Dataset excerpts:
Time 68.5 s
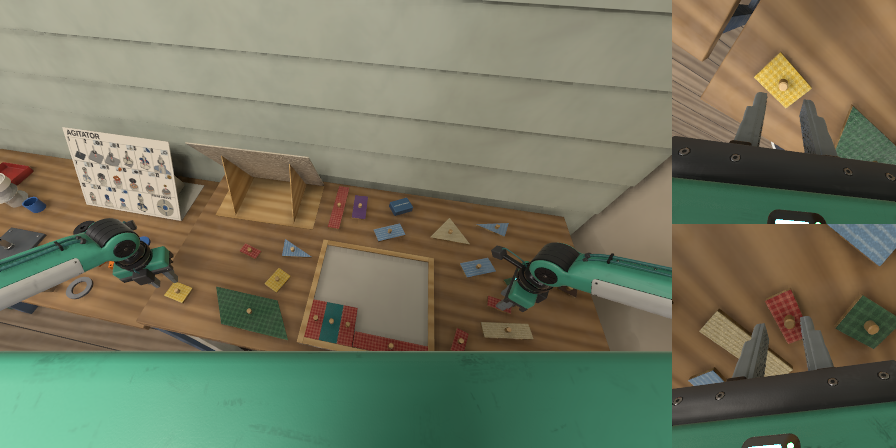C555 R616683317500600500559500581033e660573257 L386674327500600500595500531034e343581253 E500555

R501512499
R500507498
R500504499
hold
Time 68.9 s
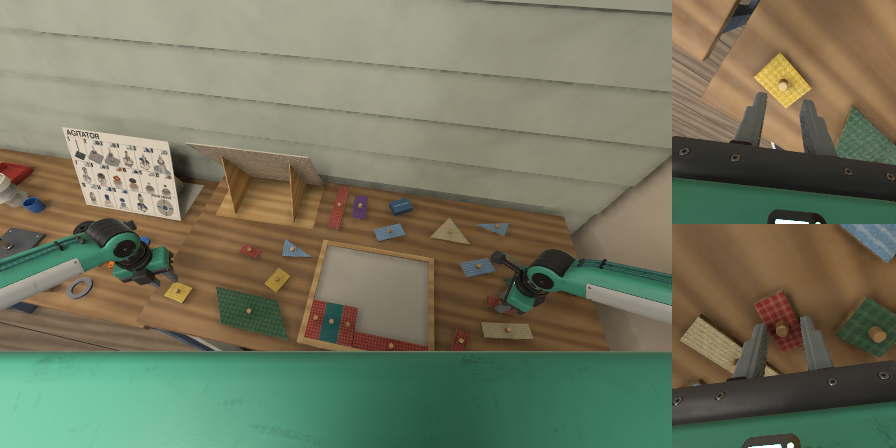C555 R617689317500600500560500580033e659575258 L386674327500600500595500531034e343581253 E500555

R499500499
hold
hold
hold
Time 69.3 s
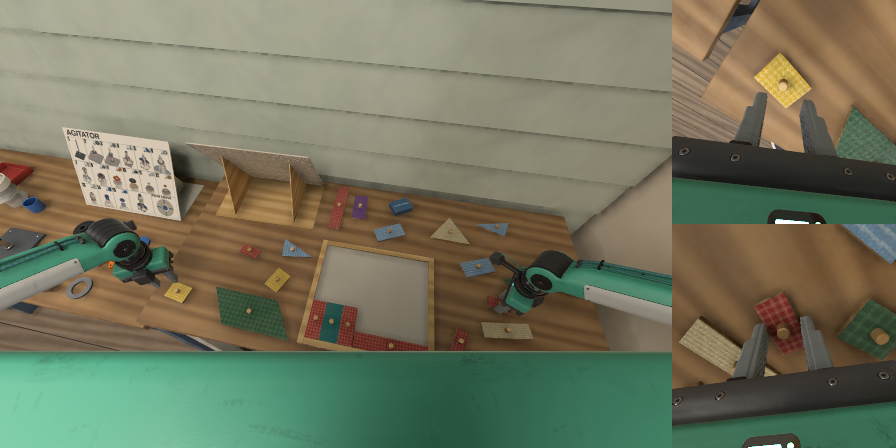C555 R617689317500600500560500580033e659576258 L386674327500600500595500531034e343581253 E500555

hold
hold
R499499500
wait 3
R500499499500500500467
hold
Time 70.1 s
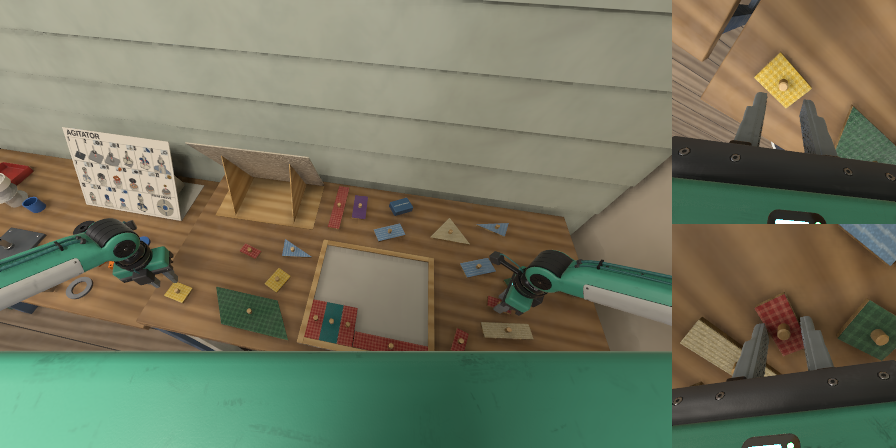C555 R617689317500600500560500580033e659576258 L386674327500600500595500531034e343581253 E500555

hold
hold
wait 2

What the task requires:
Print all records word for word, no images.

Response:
Time 68.5 s
C555 R616683317500600500559500581033e660573257 L386674327500600500595500531034e343581253 E500555

R501512499
R500507498
R500504499
hold
Time 68.9 s
C555 R617689317500600500560500580033e659575258 L386674327500600500595500531034e343581253 E500555

R499500499
hold
hold
hold
Time 69.3 s
C555 R617689317500600500560500580033e659576258 L386674327500600500595500531034e343581253 E500555

hold
hold
R499499500
wait 3
R500499499500500500467
hold
Time 70.1 s
C555 R617689317500600500560500580033e659576258 L386674327500600500595500531034e343581253 E500555

hold
hold
wait 2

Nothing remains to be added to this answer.